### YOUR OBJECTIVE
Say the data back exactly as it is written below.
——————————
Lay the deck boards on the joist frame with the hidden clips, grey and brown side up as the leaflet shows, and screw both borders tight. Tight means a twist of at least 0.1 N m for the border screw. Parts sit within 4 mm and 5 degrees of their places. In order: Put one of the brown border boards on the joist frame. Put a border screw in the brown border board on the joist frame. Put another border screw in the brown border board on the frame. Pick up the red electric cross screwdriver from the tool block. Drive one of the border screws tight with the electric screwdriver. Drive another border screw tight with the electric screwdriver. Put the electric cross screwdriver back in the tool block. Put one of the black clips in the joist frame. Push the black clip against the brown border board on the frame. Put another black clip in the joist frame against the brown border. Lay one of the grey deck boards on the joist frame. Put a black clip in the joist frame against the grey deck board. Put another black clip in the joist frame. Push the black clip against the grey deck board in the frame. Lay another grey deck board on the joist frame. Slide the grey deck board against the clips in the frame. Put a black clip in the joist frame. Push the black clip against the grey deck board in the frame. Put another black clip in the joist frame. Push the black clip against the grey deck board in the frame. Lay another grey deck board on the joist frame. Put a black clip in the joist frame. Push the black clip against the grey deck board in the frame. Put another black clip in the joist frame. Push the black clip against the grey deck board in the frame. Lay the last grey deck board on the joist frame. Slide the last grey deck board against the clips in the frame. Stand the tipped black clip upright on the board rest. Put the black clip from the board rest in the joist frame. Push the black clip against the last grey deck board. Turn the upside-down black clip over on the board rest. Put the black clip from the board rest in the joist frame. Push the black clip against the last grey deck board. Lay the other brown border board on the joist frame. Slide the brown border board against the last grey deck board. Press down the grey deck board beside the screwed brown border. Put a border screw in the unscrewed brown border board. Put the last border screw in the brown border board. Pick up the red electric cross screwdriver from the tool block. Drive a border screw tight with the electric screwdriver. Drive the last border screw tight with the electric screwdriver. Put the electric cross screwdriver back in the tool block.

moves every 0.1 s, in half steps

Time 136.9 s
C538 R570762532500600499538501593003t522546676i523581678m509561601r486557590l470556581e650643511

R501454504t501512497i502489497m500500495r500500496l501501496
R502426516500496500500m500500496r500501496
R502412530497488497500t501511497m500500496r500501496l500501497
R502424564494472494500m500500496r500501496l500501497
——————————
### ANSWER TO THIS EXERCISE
Lay the deck boards on the joist frame with the hidden clips, grey and brown side up as the leaflet shows, and screw both borders tight. Tight means a twist of at least 0.1 N m for the border screw. Parts sit within 4 mm and 5 degrees of their places. In order: Put one of the brown border boards on the joist frame. Put a border screw in the brown border board on the joist frame. Put another border screw in the brown border board on the frame. Pick up the red electric cross screwdriver from the tool block. Drive one of the border screws tight with the electric screwdriver. Drive another border screw tight with the electric screwdriver. Put the electric cross screwdriver back in the tool block. Put one of the black clips in the joist frame. Push the black clip against the brown border board on the frame. Put another black clip in the joist frame against the brown border. Lay one of the grey deck boards on the joist frame. Put a black clip in the joist frame against the grey deck board. Put another black clip in the joist frame. Push the black clip against the grey deck board in the frame. Lay another grey deck board on the joist frame. Slide the grey deck board against the clips in the frame. Put a black clip in the joist frame. Push the black clip against the grey deck board in the frame. Put another black clip in the joist frame. Push the black clip against the grey deck board in the frame. Lay another grey deck board on the joist frame. Put a black clip in the joist frame. Push the black clip against the grey deck board in the frame. Put another black clip in the joist frame. Push the black clip against the grey deck board in the frame. Lay the last grey deck board on the joist frame. Slide the last grey deck board against the clips in the frame. Stand the tipped black clip upright on the board rest. Put the black clip from the board rest in the joist frame. Push the black clip against the last grey deck board. Turn the upside-down black clip over on the board rest. Put the black clip from the board rest in the joist frame. Push the black clip against the last grey deck board. Lay the other brown border board on the joist frame. Slide the brown border board against the last grey deck board. Press down the grey deck board beside the screwed brown border. Put a border screw in the unscrewed brown border board. Put the last border screw in the brown border board. Pick up the red electric cross screwdriver from the tool block. Drive a border screw tight with the electric screwdriver. Drive the last border screw tight with the electric screwdriver. Put the electric cross screwdriver back in the tool block.

moves every 0.1 s, in half steps

Time 136.9 s
C538 R570762532500600499538501593003t522546676i523581678m509561601r486557590l470556581e650643511

R501454504t501512497i502489497m500500495r500500496l501501496
R502426516500496500500m500500496r500501496
R502412530497488497500t501511497m500500496r500501496l500501497
R502424564494472494500m500500496r500501496l500501497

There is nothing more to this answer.